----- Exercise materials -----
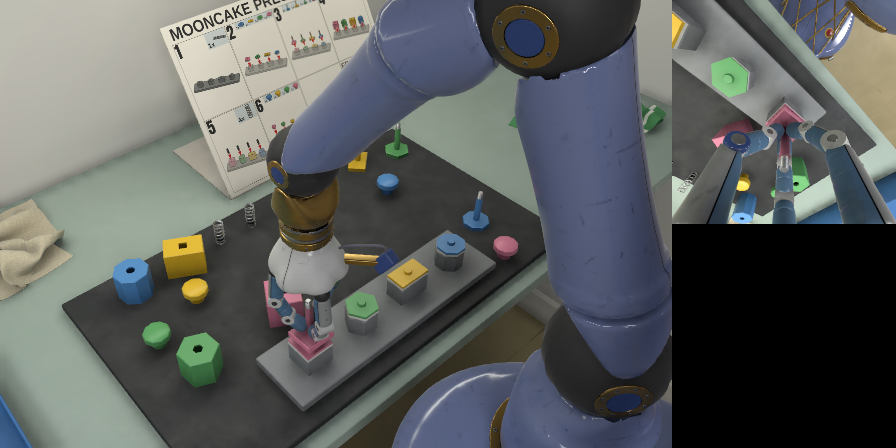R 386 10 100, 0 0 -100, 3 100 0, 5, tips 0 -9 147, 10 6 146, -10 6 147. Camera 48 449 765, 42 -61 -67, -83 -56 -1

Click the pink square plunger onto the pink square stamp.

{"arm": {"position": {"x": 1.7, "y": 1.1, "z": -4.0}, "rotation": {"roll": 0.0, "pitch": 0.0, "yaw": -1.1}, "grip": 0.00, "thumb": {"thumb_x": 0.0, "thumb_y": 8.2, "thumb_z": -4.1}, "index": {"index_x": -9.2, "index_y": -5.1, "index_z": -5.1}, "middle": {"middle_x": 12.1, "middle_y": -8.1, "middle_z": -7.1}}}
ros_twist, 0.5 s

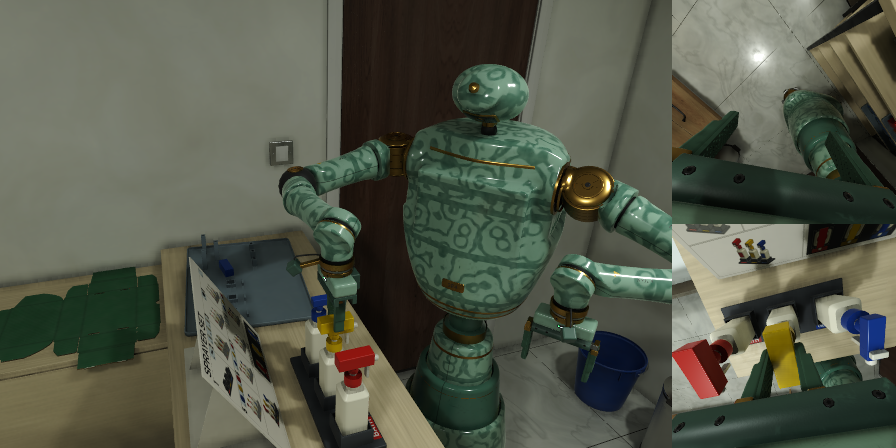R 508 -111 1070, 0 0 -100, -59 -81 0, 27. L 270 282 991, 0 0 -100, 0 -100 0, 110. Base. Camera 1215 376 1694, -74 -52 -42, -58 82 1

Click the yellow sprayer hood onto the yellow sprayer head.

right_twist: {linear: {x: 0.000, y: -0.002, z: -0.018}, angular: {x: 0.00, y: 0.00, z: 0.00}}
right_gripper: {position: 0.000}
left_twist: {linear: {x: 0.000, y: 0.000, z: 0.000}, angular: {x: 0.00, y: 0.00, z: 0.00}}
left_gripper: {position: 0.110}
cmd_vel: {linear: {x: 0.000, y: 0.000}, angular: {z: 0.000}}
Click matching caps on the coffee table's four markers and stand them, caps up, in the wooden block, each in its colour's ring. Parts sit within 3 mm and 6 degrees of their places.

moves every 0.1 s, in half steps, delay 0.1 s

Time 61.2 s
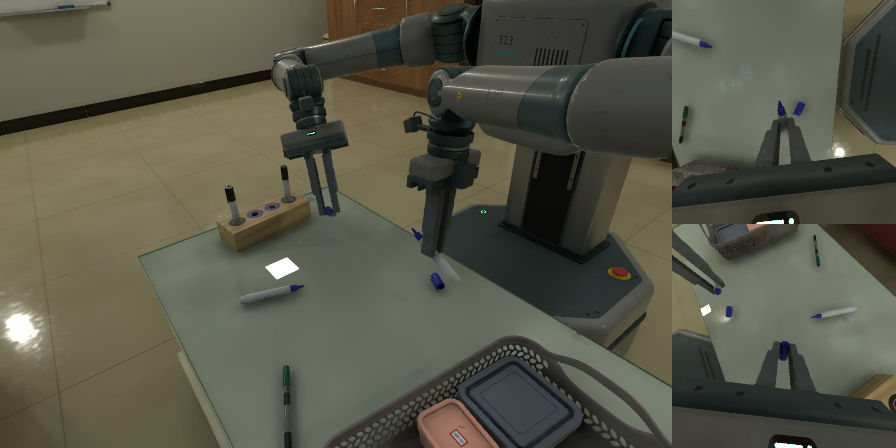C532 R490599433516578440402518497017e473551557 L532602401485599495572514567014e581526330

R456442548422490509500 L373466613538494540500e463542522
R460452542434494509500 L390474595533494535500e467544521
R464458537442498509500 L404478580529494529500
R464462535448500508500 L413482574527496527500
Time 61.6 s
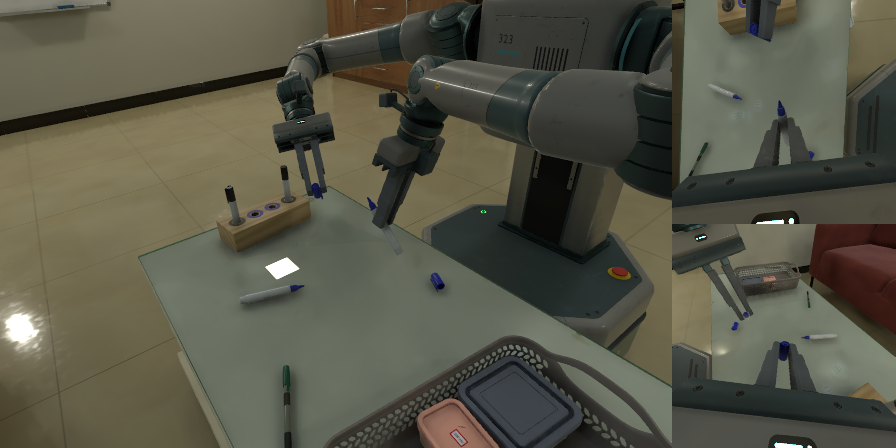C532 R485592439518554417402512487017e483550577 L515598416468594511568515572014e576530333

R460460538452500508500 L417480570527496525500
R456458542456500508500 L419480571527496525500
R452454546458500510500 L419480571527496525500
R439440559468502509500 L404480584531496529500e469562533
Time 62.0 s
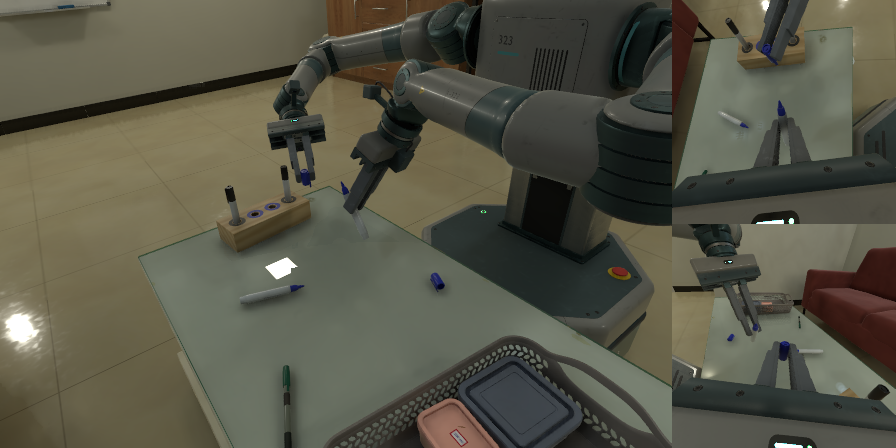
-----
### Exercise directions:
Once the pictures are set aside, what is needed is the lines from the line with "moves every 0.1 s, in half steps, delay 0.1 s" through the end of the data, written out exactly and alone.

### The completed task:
moves every 0.1 s, in half steps, delay 0.1 s

Time 61.2 s
C532 R490599433516578440402518497017e473551557 L532602401485599495572514567014e581526330

R456442548422490509500 L373466613538494540500e463542522
R460452542434494509500 L390474595533494535500e467544521
R464458537442498509500 L404478580529494529500
R464462535448500508500 L413482574527496527500
Time 61.6 s
C532 R485592439518554417402512487017e483550577 L515598416468594511568515572014e576530333

R460460538452500508500 L417480570527496525500
R456458542456500508500 L419480571527496525500
R452454546458500510500 L419480571527496525500
R439440559468502509500 L404480584531496529500e469562533
Time 62.0 s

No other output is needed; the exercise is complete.